I'm hoping the best for my team and all of us as well.


Amen

Friday, April 22, 2011

Grant Writing 101

I've been dabbling in life coaching for years and now that I've been doing it full time, I want to help the community even more. That's where Ms. Khalimah Halim comes in. And by, does she make an entrance.

I've been communicating with Khalimah about opening a small business for some time now. I was leaning into child care because i taught kids for almost 8 years and I know it would be something I could excel in. But a preschool, even with my talents was not my passion. Life coaching is passion. Couples and family counseling is my ultimate goal. and for me to continue this and obtain my dream, I knew it would be a dis-service to to anything other that what I have been called to do. So I spoke with Khalimah about my dilemma and she proposed a great way to branch out. My starting a mentoring program, i could not only branch out in my community, but I could serve it as well. I'm in the beginning of the grant writing and it is a process. But the rewards will be so worth it.

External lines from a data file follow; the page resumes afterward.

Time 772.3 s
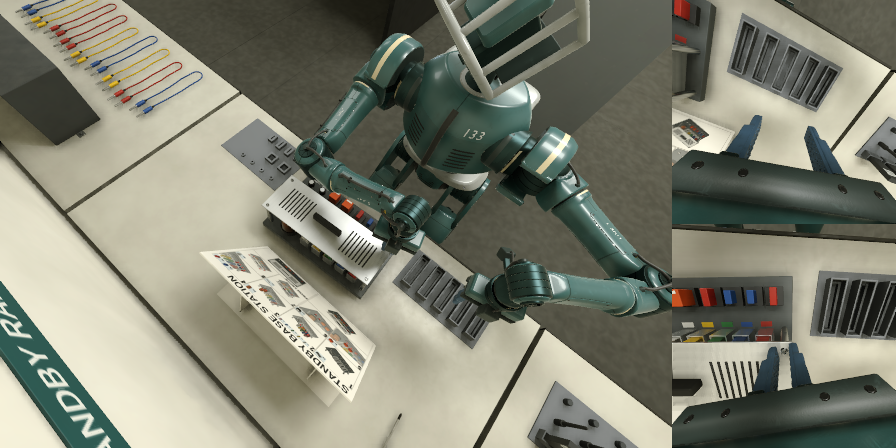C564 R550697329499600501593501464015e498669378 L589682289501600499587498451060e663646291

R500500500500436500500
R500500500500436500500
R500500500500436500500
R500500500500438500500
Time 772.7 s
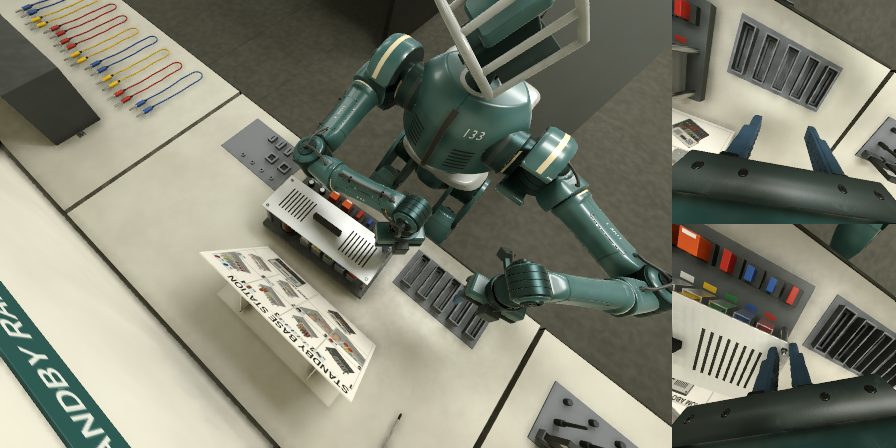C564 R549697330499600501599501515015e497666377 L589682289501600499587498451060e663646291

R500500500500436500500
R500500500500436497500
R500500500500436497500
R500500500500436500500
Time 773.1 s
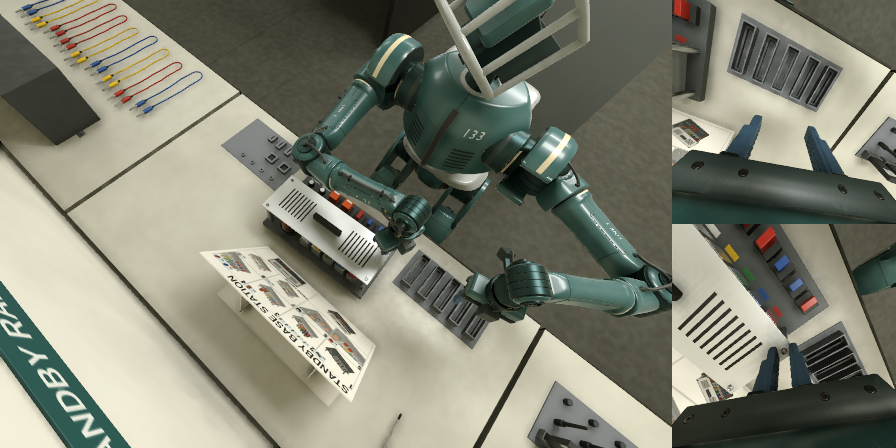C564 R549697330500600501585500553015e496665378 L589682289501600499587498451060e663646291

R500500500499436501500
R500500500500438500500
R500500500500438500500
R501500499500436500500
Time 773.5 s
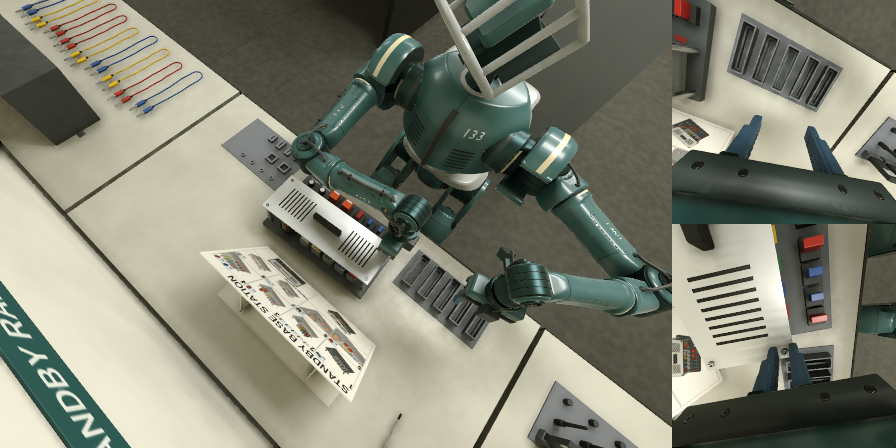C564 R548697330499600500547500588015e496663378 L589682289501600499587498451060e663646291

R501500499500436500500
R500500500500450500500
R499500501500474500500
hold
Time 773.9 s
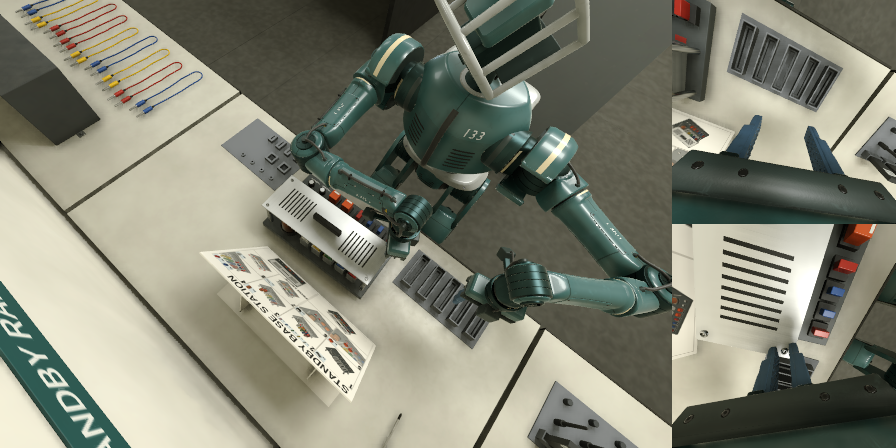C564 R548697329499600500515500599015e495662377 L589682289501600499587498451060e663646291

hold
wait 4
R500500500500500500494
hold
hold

So, come up with a name, a mission statement, list my targeted demographic, what my program will be and how it will run, create a budget and list any donors, sponsors or partner that will contribute. WOW! Is your head spinning too? I know, but it feels so good.

Amen

Thursday, April 21, 2011

Home is Where the Status is????

I was laying in bed last night, almost on the verge of a nervous break down, contemplating why I don't own my own house. And more then anything, I was trying to figure out why it bothers me so much.

My husband and I live in a beautiful neighborhood in Buffalo. Beautiful homes, parks, great night life for adults and tons of entertainment for kids. Our area really has something for everyone. But for me, is there more to it. Is it more about what people think about me me, then how I truly feel about my own situation? I started to review this. There are so many benefits to owning a home. First of all, its yours. You can do with it, what you will. You have the freedom to paint it purple and pink with blue spots if you like because its yours. There's a sense of pride that the money you spend on mortgage is money in your pocket, an investment. Then again, along with that freedom comes TONS of responsibility. You are responsible for everything and I mean EVERYTHING. Improvements, repairs, furnishings, yard care (if you have a yard. In these urban settings, its not always the case), taxes, etc.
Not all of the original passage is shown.